И Пущин торопливо вынул свой кошелек, из которого, отвернувшись, достал блестящий, последней чеканки серебряный рубль.

— На вот целковый; будет с него на первый раз.

Пушкин, однако, успел разглядеть, что кошелек товарища был довольно тощ, и, не принимая монеты, спросил:

— Да ведь целковый этот у тебя единственный?

Пущин покраснел и замялся.

— О, нет… — пробормотал он.

— А отчего он такой новенький? Верно, подарил тебе кто-нибудь на прощанье?..

— Ну, прошу тебя, возьми! — умоляющим голосом настаивал Пущин. — У меня тут осталось мелочи, сколько угодно…

И он насильно втиснул рубль в руку приятеля. Сделал он это как раз вовремя, потому что лицейский обер-провиантмейстер Леонтий Кемерский показался уже опять на пороге, нагруженный обещанным «угощеньем». Тщательно притворив за собою дверь, от отвесил Пушкину поклон в пояс.

— Бьем челом вашему благородию хлебом-солью!
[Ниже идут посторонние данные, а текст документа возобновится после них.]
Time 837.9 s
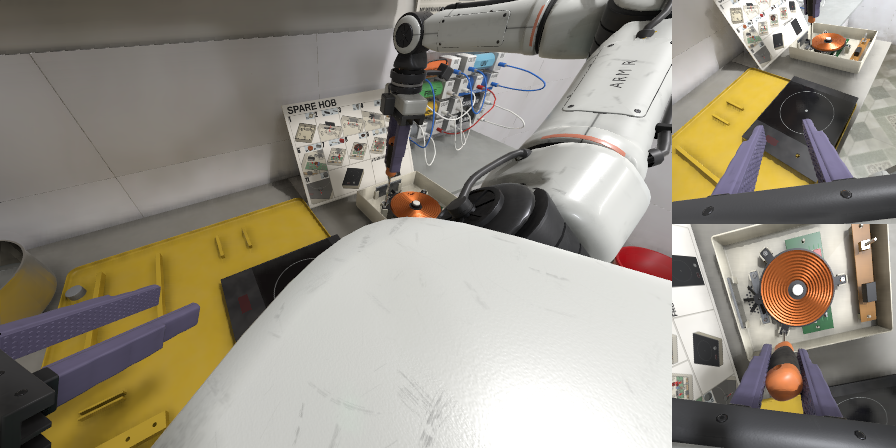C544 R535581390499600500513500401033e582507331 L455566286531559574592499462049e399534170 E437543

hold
После чего самодовольно стал разгружаться и разъяснять:

— Это вот, батюшка-сударь мой, ситный хлеб утрешнего печенья — изволите видеть, какой рыхлый, мяконький! А сверху-то еще золотой паточкой помазан: что ни есть подходящее для балованного барского желудка. Тут вот плиточка царского шоколадцу. Испробуйте-ка, так во рту и тает-с! А здесь пяточек яблочков: небольшие хошь, да чисты, румяны, что твоя щечка девичья. Заправские, крымские! Мал золотник, да дорог.

— Спасибо, братец, — поблагодарил Пушкин и сунул ему в руку только что навязанный Пущиным рубль, — получи.

— И вам, сударь, сугубое мерси! Дай вам Бог доброго здоровья! Нашему брату этих подачек вовсе бы и не нужно, да как отказаться? Еще, чай, в обиду примете! В ину пору я вам и не тем бы еще услужил: чашечкой кофе с бисквитцами, что ли…

— Спасибо, и с этим-то мне разом не справиться, — ответил Пушкин и, отломив половину большущего ситного каравая, принялся с аппетитом уписывать его за обе щеки.

— Кушайте во здравие, ваше благородие! Ну, что скажете, каков хлебец-то? Правду я говорил, не соврал?

— Очень хорош.

— Пряник печатный-с! Да-с, придворный хлебопек-то наш — мастер своего дела; даром что русский человек — всякого немца-булочника за пояс заткнет. И скажу вам теперя, ваше благородие, по чистой совести, значит: за доброту да за ласку вашу от сей минуты дядька Леонтий Кемерский вашей милости покорнейший холоп. Свистните только — и он уж, как в сказке бурка-кавурка, тут как тут.

— У тебя и без меня, я думаю, довольно дела?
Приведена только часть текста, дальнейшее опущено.